A debt consolidation loan can be a useful tool when it comes to getting out-of-control debt back in hand. Among the possible debt strategies for Californians, consolidation can be one of the most affordable and fastest means of eradicating credit card debt.
Taking a debt consolidation loan could help you combine a multitude of high-interest debts into just one at a more favorable rate. This, in turn, can help you pay off those debts more quickly.
Here’s how to get a debt consolidation loan.
Review Your Credit History and Score
The higher your credit score, the better the deal you’ll be eligible to receive on your consolidation loan. So, before you apply for any type of consolidation vehicle, review your credit history, and check your credit score.
Going over your credit history might reveal you’re being held responsible for something you did not purchase, which is dragging down your score. Reviewing your report provides you with an opportunity to clear up any discrepancies with an eye toward boosting your score. You can get copies of each of the three of your credit reports free at AnnualCreditReport.com.
Anther smart play where your credit history is concerned is to pay off as many of the smaller debts shown as possible. Outstanding balances comprise 30% of your credit score. The less debt you have on record, the higher your credit score will be, which will translate into a lower monthly payment on your consolidation loan. Banks typically offer customer credit score information for free.
Calculate Your Debt and Payments
Arriving at an accurate amount for how much debt you’ll need to consolidate will help you determine how much to borrow and perhaps what type of consolidation to pursue. For example, if you’re thinking to go with a balance transfer credit card for California debt relief, you’ll need to be certain you can pay off the entire amount before the grace period expires.
It’s also a good idea to figure out the grand total of your monthly payments, so you’ll know whether the payment on the consolidation loan makes sense. If it’s more than you’re currently paying each month, it might be more advantageous for you to proceed without the consolidation — all other factors being equal.
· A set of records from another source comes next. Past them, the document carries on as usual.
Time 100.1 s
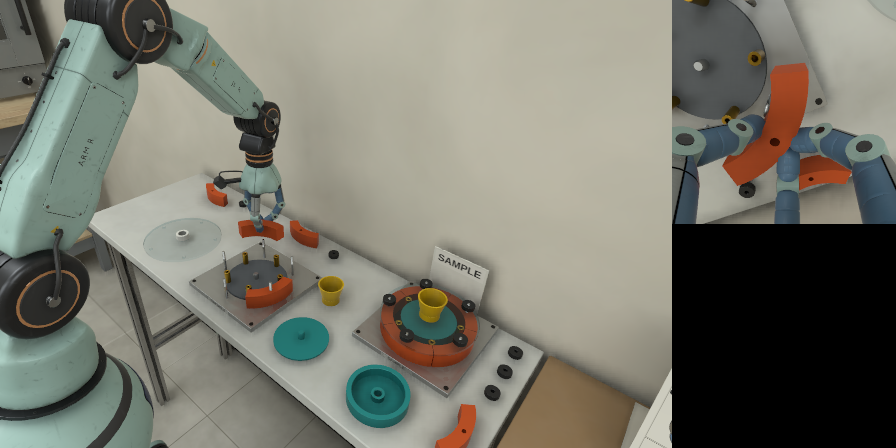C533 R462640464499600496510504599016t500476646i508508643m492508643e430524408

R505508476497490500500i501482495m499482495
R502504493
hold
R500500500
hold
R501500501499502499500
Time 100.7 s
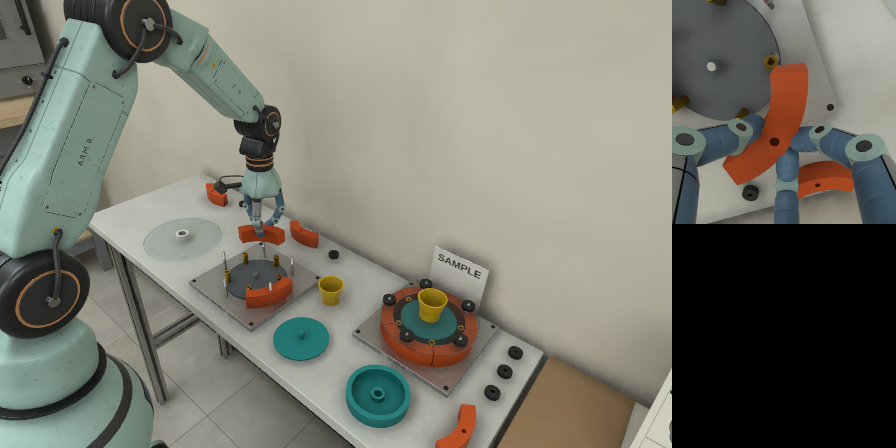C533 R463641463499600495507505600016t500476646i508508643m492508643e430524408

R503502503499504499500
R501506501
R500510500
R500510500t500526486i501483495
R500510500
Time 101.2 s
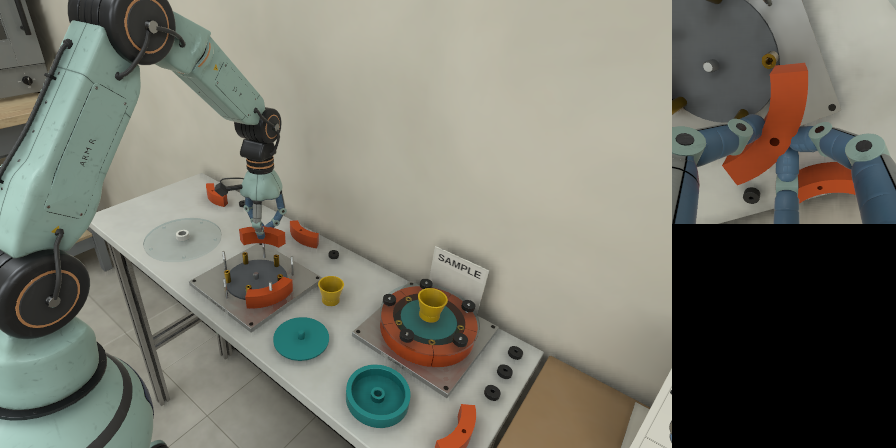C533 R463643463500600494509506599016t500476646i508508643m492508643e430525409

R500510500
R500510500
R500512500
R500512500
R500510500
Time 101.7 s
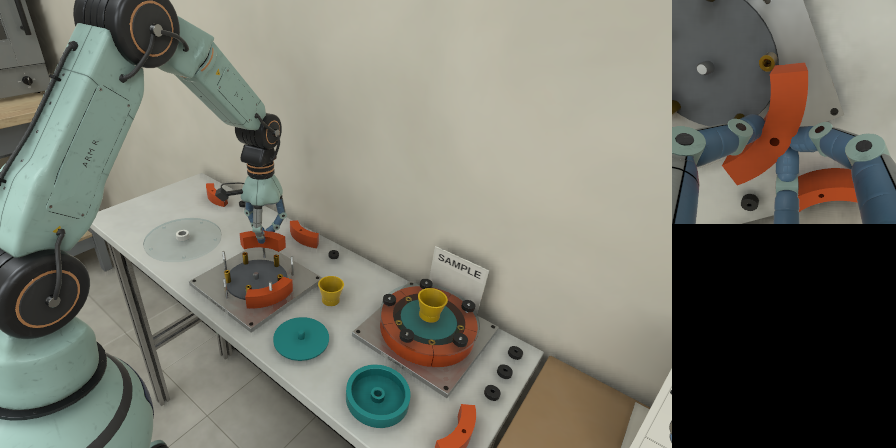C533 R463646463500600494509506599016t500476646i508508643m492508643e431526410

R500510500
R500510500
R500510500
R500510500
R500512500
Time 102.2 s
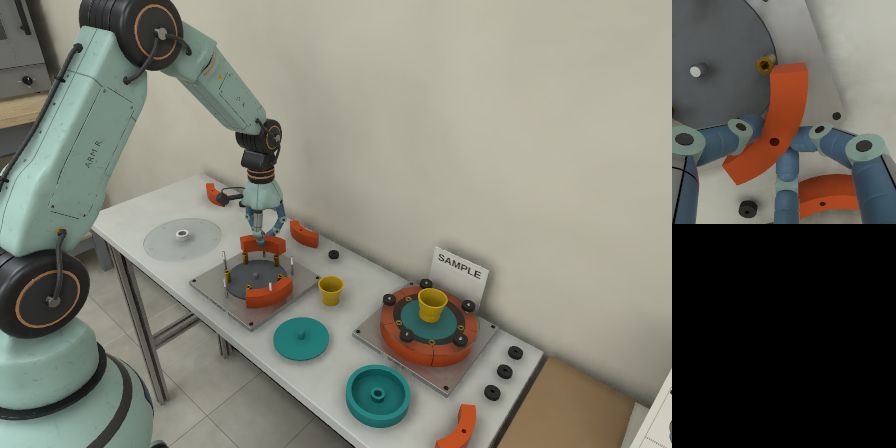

Bottom line, having these numbers in hand will facilitate the use of a consolidation calculator to help you determine whether or not this approach will deliver the outcome you’re seeking.
Shop For the Best Solution
Numerous types of loans are available to help you consolidate credit card debt. Each of them has different terms, different interest rates and different considerations to ponder.
First and foremost, though, it is of utmost importance to be certain you can live with the requirements a loan will impose before taking it. Otherwise, you could find your money problems exacerbated. Take some time to review all your options, before choosing the approach you’ll take.
With that decision made, you can then look for a lender offering the best terms.
Complete the Loan Application
Gather all the documentation you’ll need before filling out an application. At minimum, you’ll be asked to provide proof of your identity, proof of residence and proof of income.
Before signing the application, read it over carefully to be certain you understand everything. Ask questions of the lender’s rep if you have trouble grasping any of the information presented. Pay careful attention to what will be required to consider the loan paid in full.
These four steps will help you get a debt consolidation loan that will benefit you, with as few hassles as possible.